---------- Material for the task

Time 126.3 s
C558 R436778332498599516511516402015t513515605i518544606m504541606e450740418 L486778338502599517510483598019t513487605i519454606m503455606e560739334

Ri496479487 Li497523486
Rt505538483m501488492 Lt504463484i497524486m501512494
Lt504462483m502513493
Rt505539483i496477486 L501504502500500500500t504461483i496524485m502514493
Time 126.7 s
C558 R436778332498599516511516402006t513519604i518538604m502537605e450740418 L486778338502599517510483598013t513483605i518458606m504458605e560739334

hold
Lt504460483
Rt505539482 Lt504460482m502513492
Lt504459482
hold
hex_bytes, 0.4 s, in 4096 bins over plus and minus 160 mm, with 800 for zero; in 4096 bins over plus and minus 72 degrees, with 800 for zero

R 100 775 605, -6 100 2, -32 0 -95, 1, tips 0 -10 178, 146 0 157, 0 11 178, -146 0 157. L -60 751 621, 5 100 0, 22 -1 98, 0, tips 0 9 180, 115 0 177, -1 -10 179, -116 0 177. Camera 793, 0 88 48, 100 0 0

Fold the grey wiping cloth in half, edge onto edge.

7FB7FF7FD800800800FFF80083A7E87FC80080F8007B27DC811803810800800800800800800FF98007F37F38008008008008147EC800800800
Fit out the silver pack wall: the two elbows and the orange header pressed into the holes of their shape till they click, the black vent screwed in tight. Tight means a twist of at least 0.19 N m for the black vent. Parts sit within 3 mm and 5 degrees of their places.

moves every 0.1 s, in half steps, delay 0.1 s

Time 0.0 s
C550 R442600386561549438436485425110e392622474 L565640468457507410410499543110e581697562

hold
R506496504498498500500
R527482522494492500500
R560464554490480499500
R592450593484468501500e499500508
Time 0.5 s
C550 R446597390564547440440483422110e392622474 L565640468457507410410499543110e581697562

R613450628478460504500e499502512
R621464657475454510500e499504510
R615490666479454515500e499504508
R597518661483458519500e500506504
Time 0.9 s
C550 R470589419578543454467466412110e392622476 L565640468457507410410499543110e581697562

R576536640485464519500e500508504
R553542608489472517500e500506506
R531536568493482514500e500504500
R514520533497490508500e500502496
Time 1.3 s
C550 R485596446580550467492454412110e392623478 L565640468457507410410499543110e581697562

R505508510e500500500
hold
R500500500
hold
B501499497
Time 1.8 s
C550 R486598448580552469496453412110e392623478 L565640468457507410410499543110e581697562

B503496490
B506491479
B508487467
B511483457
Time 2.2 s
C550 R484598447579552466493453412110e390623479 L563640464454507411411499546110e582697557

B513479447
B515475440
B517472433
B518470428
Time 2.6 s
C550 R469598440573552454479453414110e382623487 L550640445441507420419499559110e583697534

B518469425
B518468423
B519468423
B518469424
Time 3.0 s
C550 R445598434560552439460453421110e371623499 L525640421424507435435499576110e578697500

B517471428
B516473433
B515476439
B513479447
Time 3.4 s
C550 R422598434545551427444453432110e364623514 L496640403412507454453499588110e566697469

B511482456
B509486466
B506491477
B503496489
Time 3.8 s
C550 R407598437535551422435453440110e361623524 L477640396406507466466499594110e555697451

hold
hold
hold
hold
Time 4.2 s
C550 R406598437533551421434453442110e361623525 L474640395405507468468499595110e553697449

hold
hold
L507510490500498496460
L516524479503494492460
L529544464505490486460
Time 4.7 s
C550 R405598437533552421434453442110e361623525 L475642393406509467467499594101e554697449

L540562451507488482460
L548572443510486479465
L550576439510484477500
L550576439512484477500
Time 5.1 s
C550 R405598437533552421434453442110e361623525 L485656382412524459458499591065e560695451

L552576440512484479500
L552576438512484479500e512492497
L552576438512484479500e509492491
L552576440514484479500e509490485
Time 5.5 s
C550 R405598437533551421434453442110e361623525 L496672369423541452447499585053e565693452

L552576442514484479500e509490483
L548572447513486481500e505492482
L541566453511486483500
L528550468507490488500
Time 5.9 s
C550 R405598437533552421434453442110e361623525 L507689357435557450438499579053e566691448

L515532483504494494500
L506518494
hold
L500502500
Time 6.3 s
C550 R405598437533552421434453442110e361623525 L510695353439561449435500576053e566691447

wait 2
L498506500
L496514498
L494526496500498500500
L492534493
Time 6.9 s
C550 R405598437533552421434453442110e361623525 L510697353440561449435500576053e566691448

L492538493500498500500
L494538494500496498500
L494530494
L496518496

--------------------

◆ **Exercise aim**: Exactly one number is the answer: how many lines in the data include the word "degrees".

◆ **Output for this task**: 2